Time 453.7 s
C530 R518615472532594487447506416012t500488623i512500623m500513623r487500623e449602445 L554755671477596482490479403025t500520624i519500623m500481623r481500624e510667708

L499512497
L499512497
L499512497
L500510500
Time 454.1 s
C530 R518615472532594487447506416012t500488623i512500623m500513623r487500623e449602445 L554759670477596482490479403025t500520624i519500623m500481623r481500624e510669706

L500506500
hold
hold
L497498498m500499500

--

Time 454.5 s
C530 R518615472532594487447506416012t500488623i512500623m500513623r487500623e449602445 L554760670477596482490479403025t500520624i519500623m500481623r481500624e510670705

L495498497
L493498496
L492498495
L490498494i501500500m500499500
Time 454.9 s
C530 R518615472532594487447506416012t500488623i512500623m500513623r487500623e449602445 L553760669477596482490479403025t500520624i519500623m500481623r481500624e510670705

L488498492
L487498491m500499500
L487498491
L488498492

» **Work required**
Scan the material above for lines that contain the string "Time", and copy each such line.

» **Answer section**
Time 453.7 s
Time 454.1 s
Time 454.5 s
Time 454.9 s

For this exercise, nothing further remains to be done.